I really dislike phone voice mail systems. Especially when they require you to say your account number multiple times in the same phone call and "please press nine" or "please press five" more than once.

The check is finally in the tax office it is not supposed to be in, but was mailed to. I am currently attempting to ascertain whether the mortgage company stopped payment on it. I have a direct line to the mortgage company customer service person who helped me last week, but every time I dial it, I get placed on hold and then redirected to the generic voice mail system that asks me to please press a number and please say my account number multiple times.

I dislike bureaucracy. And why can't we just talk to real people on the phone and not use these mail systems? And if we have to use the systems, why do they try to make the automated voice on the system sound like a real person, with "ums" and "all rights" and other things you know a computer wouldn't say?

Right now I am on hold to the (wrong) tax office to ask them to just go ahead and put the check in the box with the other checks they are forwarding on to the right tax office and let the (right) tax office figure out if the payment has been stopped or not.

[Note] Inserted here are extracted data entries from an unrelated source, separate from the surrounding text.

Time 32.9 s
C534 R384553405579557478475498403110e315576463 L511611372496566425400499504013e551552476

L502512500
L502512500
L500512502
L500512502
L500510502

There were over 8,000 households who didn't pay this water tax correctly last year (it was a new tax which even the mortgage companies apparently didn't understand), and all of us received foreclosure notices the day before Veteran's Day. There were so many of us that contacted the law office the day we received these that their voice mail system could not hold the messages, and so for an entire weekend most of us went about wondering whether foreclosure proceedings had actually started.

The reason the tax wasn't paid properly is because they farmed out the accounts receivable for this tax to a second tax office, but everyone (or their mortgage companies) sent their checks to the first tax office, which sent the checks back saying the tax had already been paid. The tax that had already been paid was the property tax and not the water tax. So everyone went for several months thinking their taxes had been paid. Then we all received notices that the tax had not been paid, at which point I got back on the phone with my mortgage company and found out all of this mess. I had them issue a check to the other tax office, which used to be the right one, but as of October (just as all of us poor deluded taxpayers were catching a clue) it became the wrong one, so the check (which arrived yesterday) must be either cancelled or forwarded to the tax office which used to be the wrong one but is now the right. (Getting a headache yet? I am.)

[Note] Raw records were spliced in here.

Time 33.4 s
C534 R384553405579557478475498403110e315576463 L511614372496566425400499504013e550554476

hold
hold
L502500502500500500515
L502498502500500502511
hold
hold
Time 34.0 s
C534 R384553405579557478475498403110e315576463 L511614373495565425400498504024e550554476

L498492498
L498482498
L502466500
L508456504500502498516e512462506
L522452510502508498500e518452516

Then the week after I had the check mailed to the (now-wrong) tax office, the lovely pink foreclosure notices were received by 8,000 households, ourselves included, and all of us attempted to contact the lawyers and the tax office in any way we could. I finally got ahold of someone in the tax office the next week and asked them to please walk down the hall to the tax lawyers office and ask them to answer their phones. Which the nice lady did, God bless her. And I found out that these notices are merely computer generated form letters and no proceedings had been started, nor would they be started because there were over 8,000 of us who had been confused and frustrated by this prolonged and chaotic attempt to collect money from homeowners.

What was the name of that court where the cases are never resolved in _A Tale of Two Cities_? Was it Chancery? This whole thing reminds me of Chancery. I may have kids in college before this tax is paid properly. I need a secretary to handle this kind of stuff.